Some have called for changes to the filibuster rule in the U.S. Senate to allow an easier passage of new voting rights protections. At present, the filibuster rule demands the agreement of 60 Senators in the 100-member chamber before moving to a vote on most legislation, meaning that members of the minority can band together and stop progress. Warnock noted that a focus on Democrats potentially joining together for filibuster changes ignores the Republican obstruction making those changes possibly useful at all.

As Warnock put it:

‘Folks keep asking what we are going to do about the filibuster. I think they ought to ask my colleagues on the other side of the aisle — what are they going to do about voting rights? The question really is not where do I stand on the filibuster — that’s a Senate rule. The most fundamental question is, Where do you stand on voting rights? We wouldn’t have to have this debate about the filibuster, at least on this issue, if the folks on the other side would do the right thing and stand for voting rights.’

Republicans have cast recent elections reform measures as necessary to help safeguard the integrity of the process.
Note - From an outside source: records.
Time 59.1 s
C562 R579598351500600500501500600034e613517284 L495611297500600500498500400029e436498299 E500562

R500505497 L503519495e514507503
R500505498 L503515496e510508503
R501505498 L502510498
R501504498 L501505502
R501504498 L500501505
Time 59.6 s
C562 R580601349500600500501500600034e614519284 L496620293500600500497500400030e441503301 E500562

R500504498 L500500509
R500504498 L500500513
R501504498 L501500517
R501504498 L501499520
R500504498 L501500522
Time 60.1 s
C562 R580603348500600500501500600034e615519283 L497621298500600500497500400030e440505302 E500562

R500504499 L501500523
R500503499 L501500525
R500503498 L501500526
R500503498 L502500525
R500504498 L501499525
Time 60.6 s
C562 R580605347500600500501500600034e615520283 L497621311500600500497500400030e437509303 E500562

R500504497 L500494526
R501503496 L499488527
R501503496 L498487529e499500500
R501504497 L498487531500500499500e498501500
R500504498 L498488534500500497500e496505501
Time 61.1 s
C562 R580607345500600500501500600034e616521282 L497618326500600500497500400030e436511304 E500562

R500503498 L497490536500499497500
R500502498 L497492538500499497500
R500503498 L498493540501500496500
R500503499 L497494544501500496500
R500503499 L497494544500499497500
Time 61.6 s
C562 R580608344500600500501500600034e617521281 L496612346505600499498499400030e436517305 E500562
They’re responding, however, to a problem that largely doesn’t exist, at least in the way that some Republicans have claimed. In the 2020 elections, no meaningful evidence of remotely systematic fraud ever emerged.

As Warnock pointedly put it:

‘Why won’t [Republicans] stand up for voting rights? They see what’s happening right here in Georgia. They see legislators deciding that it’s a crime to give people water who are standing in lines that they’re making longer.’